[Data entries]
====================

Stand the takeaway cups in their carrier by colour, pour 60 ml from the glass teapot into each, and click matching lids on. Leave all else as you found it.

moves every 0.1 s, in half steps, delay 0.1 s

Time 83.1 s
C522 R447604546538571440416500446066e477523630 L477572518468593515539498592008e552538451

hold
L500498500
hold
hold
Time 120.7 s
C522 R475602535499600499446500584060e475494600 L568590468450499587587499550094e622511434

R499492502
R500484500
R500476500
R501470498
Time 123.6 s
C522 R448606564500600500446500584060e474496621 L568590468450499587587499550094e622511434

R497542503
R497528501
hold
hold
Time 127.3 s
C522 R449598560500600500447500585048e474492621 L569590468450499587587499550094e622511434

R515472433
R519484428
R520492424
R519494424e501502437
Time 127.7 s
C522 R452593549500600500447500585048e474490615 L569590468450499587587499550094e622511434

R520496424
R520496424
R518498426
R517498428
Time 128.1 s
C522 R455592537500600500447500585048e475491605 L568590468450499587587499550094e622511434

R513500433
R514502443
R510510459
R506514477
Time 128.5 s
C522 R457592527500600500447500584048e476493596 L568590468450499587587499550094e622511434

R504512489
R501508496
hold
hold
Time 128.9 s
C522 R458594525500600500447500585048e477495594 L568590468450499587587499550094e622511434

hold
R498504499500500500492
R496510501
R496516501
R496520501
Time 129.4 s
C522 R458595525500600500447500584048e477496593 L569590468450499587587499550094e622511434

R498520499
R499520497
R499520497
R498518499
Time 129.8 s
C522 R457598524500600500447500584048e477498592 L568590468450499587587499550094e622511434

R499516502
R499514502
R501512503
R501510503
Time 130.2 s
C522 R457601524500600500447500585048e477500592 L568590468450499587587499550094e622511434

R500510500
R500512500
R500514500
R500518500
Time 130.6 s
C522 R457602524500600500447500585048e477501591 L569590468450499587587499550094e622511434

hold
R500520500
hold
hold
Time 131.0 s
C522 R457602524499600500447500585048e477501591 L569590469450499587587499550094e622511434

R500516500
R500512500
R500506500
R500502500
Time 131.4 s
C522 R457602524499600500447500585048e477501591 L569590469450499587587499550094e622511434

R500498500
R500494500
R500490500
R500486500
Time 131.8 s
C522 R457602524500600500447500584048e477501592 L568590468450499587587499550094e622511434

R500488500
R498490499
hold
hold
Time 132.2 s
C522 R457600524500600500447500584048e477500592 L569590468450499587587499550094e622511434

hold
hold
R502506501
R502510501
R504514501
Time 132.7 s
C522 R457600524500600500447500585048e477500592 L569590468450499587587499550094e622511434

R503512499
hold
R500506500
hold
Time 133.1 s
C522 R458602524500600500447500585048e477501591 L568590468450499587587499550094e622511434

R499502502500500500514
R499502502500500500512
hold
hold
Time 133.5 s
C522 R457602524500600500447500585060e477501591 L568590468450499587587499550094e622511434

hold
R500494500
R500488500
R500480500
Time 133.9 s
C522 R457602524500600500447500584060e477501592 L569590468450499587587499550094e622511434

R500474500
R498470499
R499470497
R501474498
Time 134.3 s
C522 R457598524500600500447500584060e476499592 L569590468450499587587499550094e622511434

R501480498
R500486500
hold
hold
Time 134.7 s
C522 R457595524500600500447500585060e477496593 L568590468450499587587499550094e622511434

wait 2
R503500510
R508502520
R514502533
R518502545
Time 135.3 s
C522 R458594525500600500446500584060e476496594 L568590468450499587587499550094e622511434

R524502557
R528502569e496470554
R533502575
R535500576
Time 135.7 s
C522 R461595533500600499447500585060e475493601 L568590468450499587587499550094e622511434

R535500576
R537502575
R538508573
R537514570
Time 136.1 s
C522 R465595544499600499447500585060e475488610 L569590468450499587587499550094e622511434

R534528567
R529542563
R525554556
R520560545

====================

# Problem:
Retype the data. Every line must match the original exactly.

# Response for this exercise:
Stand the takeaway cups in their carrier by colour, pour 60 ml from the glass teapot into each, and click matching lids on. Leave all else as you found it.

moves every 0.1 s, in half steps, delay 0.1 s

Time 83.1 s
C522 R447604546538571440416500446066e477523630 L477572518468593515539498592008e552538451

hold
L500498500
hold
hold
Time 120.7 s
C522 R475602535499600499446500584060e475494600 L568590468450499587587499550094e622511434

R499492502
R500484500
R500476500
R501470498
Time 123.6 s
C522 R448606564500600500446500584060e474496621 L568590468450499587587499550094e622511434

R497542503
R497528501
hold
hold
Time 127.3 s
C522 R449598560500600500447500585048e474492621 L569590468450499587587499550094e622511434

R515472433
R519484428
R520492424
R519494424e501502437
Time 127.7 s
C522 R452593549500600500447500585048e474490615 L569590468450499587587499550094e622511434

R520496424
R520496424
R518498426
R517498428
Time 128.1 s
C522 R455592537500600500447500585048e475491605 L568590468450499587587499550094e622511434

R513500433
R514502443
R510510459
R506514477
Time 128.5 s
C522 R457592527500600500447500584048e476493596 L568590468450499587587499550094e622511434

R504512489
R501508496
hold
hold
Time 128.9 s
C522 R458594525500600500447500585048e477495594 L568590468450499587587499550094e622511434

hold
R498504499500500500492
R496510501
R496516501
R496520501
Time 129.4 s
C522 R458595525500600500447500584048e477496593 L569590468450499587587499550094e622511434

R498520499
R499520497
R499520497
R498518499
Time 129.8 s
C522 R457598524500600500447500584048e477498592 L568590468450499587587499550094e622511434

R499516502
R499514502
R501512503
R501510503
Time 130.2 s
C522 R457601524500600500447500585048e477500592 L568590468450499587587499550094e622511434

R500510500
R500512500
R500514500
R500518500
Time 130.6 s
C522 R457602524500600500447500585048e477501591 L569590468450499587587499550094e622511434

hold
R500520500
hold
hold
Time 131.0 s
C522 R457602524499600500447500585048e477501591 L569590469450499587587499550094e622511434

R500516500
R500512500
R500506500
R500502500
Time 131.4 s
C522 R457602524499600500447500585048e477501591 L569590469450499587587499550094e622511434

R500498500
R500494500
R500490500
R500486500
Time 131.8 s
C522 R457602524500600500447500584048e477501592 L568590468450499587587499550094e622511434

R500488500
R498490499
hold
hold
Time 132.2 s
C522 R457600524500600500447500584048e477500592 L569590468450499587587499550094e622511434

hold
hold
R502506501
R502510501
R504514501
Time 132.7 s
C522 R457600524500600500447500585048e477500592 L569590468450499587587499550094e622511434

R503512499
hold
R500506500
hold
Time 133.1 s
C522 R458602524500600500447500585048e477501591 L568590468450499587587499550094e622511434

R499502502500500500514
R499502502500500500512
hold
hold
Time 133.5 s
C522 R457602524500600500447500585060e477501591 L568590468450499587587499550094e622511434

hold
R500494500
R500488500
R500480500
Time 133.9 s
C522 R457602524500600500447500584060e477501592 L569590468450499587587499550094e622511434

R500474500
R498470499
R499470497
R501474498
Time 134.3 s
C522 R457598524500600500447500584060e476499592 L569590468450499587587499550094e622511434

R501480498
R500486500
hold
hold
Time 134.7 s
C522 R457595524500600500447500585060e477496593 L568590468450499587587499550094e622511434

wait 2
R503500510
R508502520
R514502533
R518502545
Time 135.3 s
C522 R458594525500600500446500584060e476496594 L568590468450499587587499550094e622511434

R524502557
R528502569e496470554
R533502575
R535500576
Time 135.7 s
C522 R461595533500600499447500585060e475493601 L568590468450499587587499550094e622511434

R535500576
R537502575
R538508573
R537514570
Time 136.1 s
C522 R465595544499600499447500585060e475488610 L569590468450499587587499550094e622511434

R534528567
R529542563
R525554556
R520560545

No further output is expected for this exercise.